I’ve worked with many different network engineering departments at many different companies and I must say one of the biggest trends I typically see is the fact management capabilities are typically always lacking, and usually it is due to one of the following reasons:
1. A complete lack of management tools, while this is usually the rarest issue out there, there are some places that don’t even rely or have any type of network management tools and you see some type of excel spread sheet or network share containing copies of device configurations. Now there is nothing wrong with this especially if you are a real small environment however it is definitely not ideal for larger environments and should be avoided.
2. Outdated network management tools, this is only somewhat better then not having any type of management tools. That is relying on tools that have been EoL for years, to the point you either need to maintain the network management application or worry about it failing. As with any type of network device the network management software needs to evolve with the network, as more and more technologies are rolled out to the network you need to ensure the management of those technologies scale just as well.
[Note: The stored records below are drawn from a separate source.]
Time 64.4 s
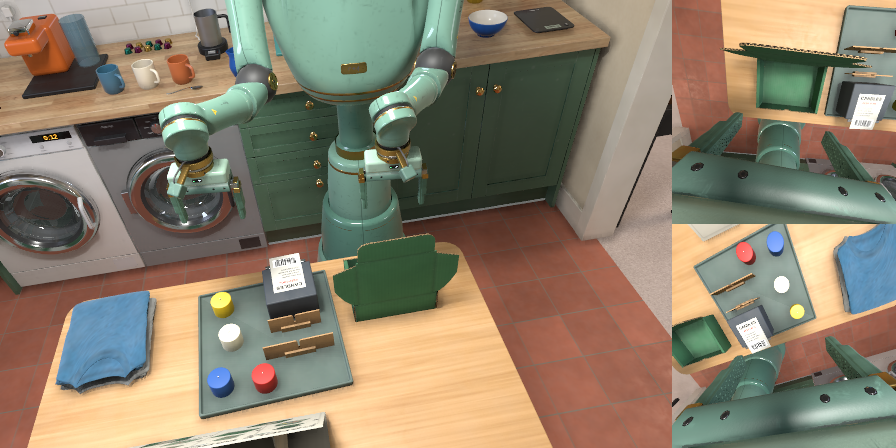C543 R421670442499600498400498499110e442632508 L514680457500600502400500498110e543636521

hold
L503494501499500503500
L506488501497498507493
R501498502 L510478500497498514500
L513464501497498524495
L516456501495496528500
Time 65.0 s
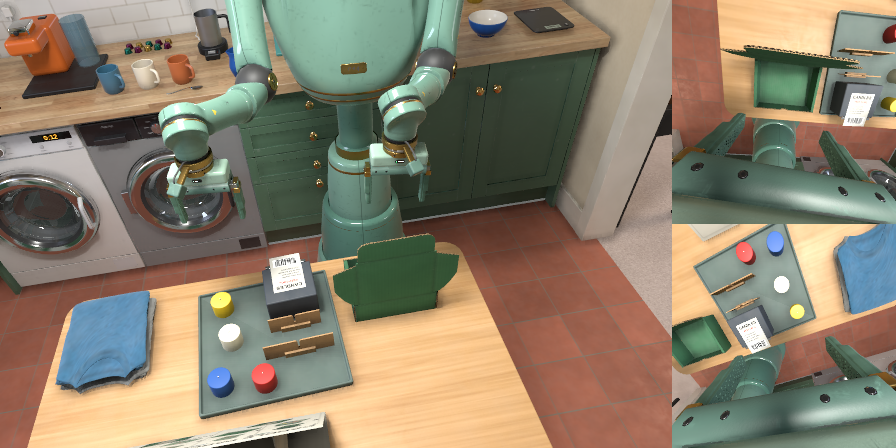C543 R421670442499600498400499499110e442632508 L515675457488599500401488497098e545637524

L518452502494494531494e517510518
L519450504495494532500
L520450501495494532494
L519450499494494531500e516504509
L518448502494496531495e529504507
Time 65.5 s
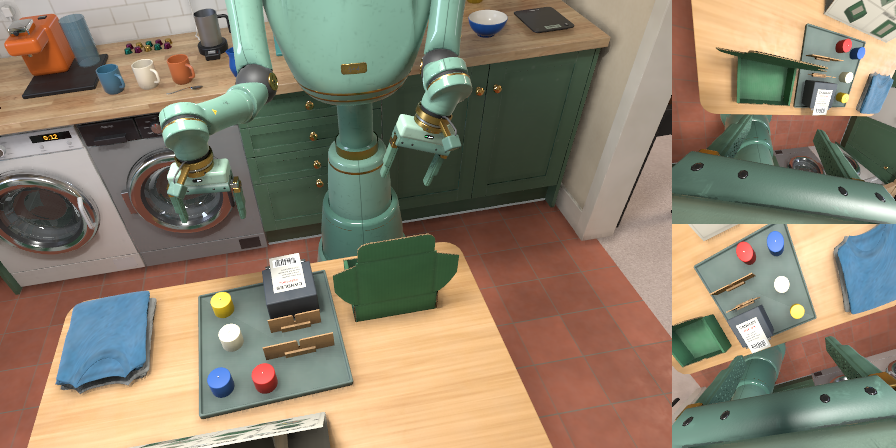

3. Too many network management applications, while you wouldn’t think this is a bad thing. It can be very easy to get carried away with network management. For example look at Cisco, they practically have a flavor of ‘Prime’ for everything CX-Modules, Wireless networks, wired networks, Voice/Video, which in itself can get overwhelming because usually on top of those platforms are additional platforms for configuration or performance management (whether it be SolarWinds, PRTG, WhatsUpGold) and your management turns out to be very de-centralized sometimes leading to confusion in itself and in some cases causing companies to purchase duplicate licensing that they don’t need.
4. Not knowing what to actually monitor. Granted efficient management techniques come over time and experience. to be honest typically the first time many people setup any type of NMS they are instantly ‘wowed’ at the sheer amount of information they get by default (typically historical performance information, NetFlow stats, configuration management) that they do not realize what they don’t see until they find themselves in a troubleshooting situation or outage and begin wishing they had just a little bit more information. For example look at SolarWinds NPM only recently did it start adding support to viewing routing tables and see routing neighbors, in the past custom pollers would have to be setup to see this type of information. However you still need to rely on custom pollers to pull specific MIBs for FHRP status, which in my mind is just as important as monitoring a routing protocol.
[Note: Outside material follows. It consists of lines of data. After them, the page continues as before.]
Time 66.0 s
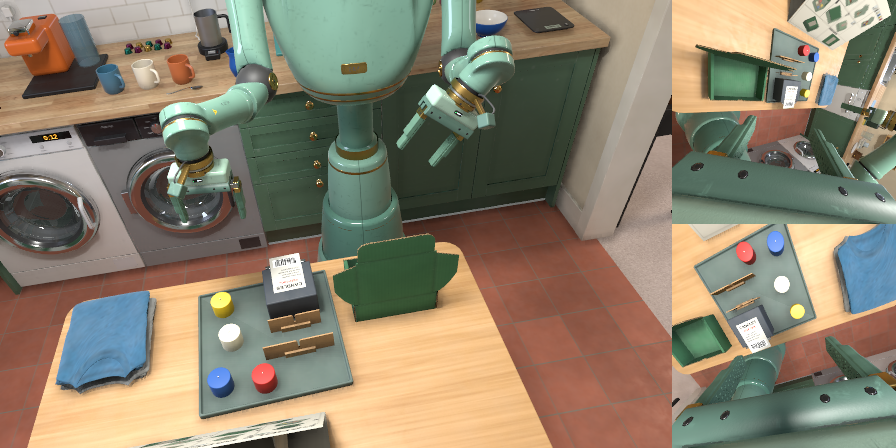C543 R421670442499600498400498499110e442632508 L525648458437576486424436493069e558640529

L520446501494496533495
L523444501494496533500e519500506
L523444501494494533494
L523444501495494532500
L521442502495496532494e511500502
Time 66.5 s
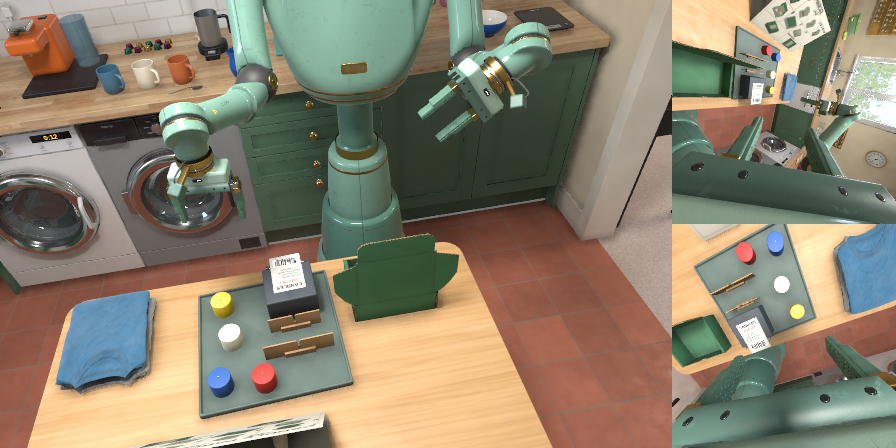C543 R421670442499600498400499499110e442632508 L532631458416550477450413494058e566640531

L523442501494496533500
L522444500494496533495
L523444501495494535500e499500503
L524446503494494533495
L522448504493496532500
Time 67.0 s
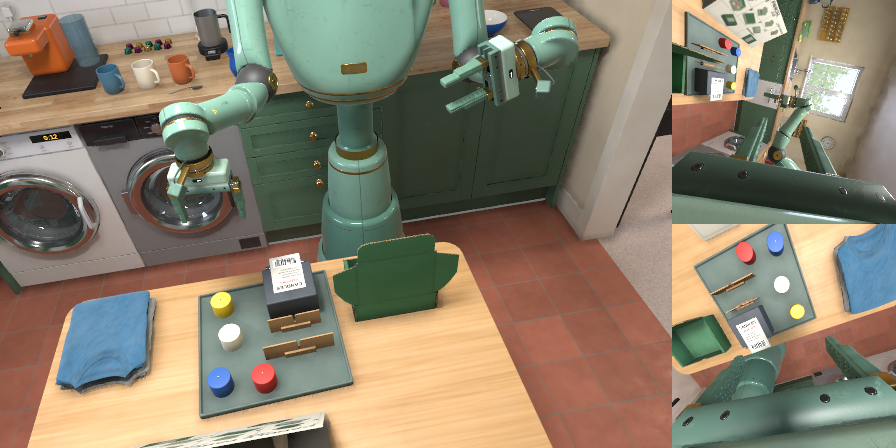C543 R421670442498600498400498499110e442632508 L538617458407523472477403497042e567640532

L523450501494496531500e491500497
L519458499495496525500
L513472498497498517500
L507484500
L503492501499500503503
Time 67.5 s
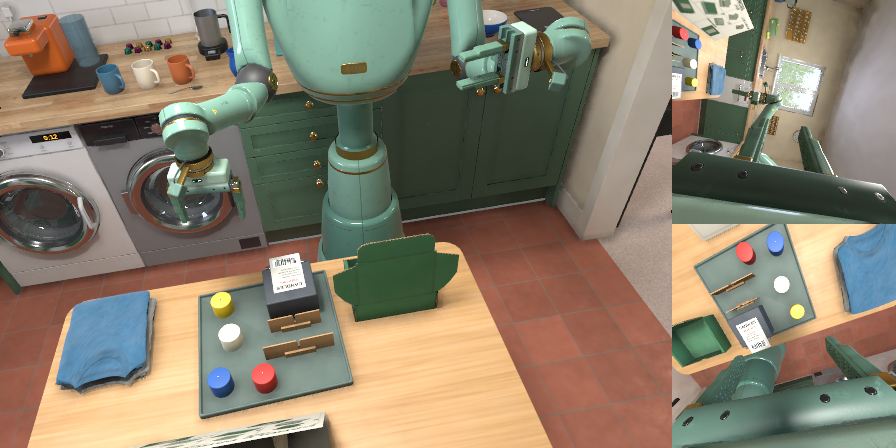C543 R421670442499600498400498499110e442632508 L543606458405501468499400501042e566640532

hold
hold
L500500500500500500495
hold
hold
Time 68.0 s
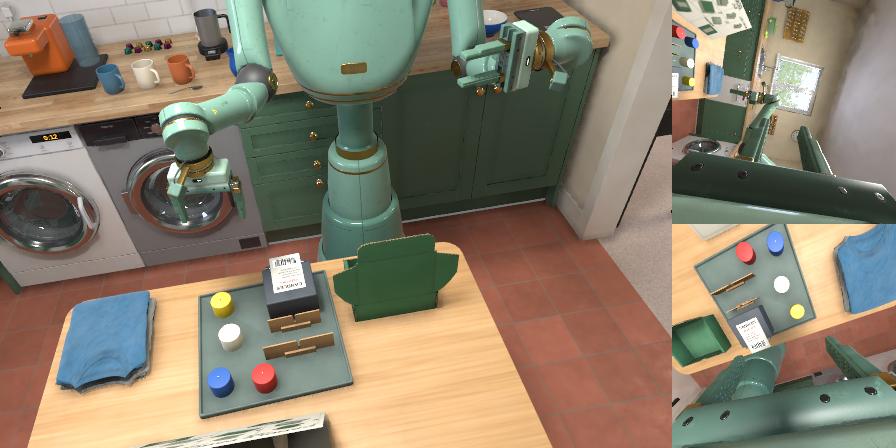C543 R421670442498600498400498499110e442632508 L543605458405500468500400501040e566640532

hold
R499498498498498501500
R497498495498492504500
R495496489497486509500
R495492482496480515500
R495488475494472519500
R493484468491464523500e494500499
Now, we do have a very large arsenal of tools to choose from when designing our network management environment and it can be intimidating at first, but the important thing is to understand what we ‘should look at’ depending on the situation we are attempting to troubleshoot. A few great tools are:
Historical performance records are always great, since those type of tools will passively (and automatically) establish a baseline for us allowing us to quickly determine if a network device or segment is experiencing any abnormal performance.
Syslog/traps, remember syslogs and traps are basically the equivalent of error logs in the Windows event viewer and are able to quickly tells us if the router is experiencing any type of issue. Of course logging needs to be properly configured and possibly filtered to ensure the logs give us the information we need to see quickly without having to filter thousands of events!
NetFlow data is an amazing resource especially when teamed up with NBAR these can quickly tells us what traffic types and patterns are going through our router, so let’s say a particular remote site is experiencing performance issues NetFlow and easily tell if we have some specific traffic over utilizing the bandwidth or flooding the interface.
Configuration management, while this one is a given for any large network it can also be used to quickly identify any network changes that could be causing any negative impact, and pretty much all of the configuration management tools out there today include the ability to automatically compare previous configuration sets highlighting the differences.
Software management, you might not consider this one at first, but knowing what type and version of software is running in your network is a very important aspect to be aware of, especially if you are unlucky enough to stumble upon and a bug within the software. In those events you want to be able to quickly identify what other devices in your network will be affected by this software bug and you will also in turn want a simple and manageable way to upgrade and replace that software.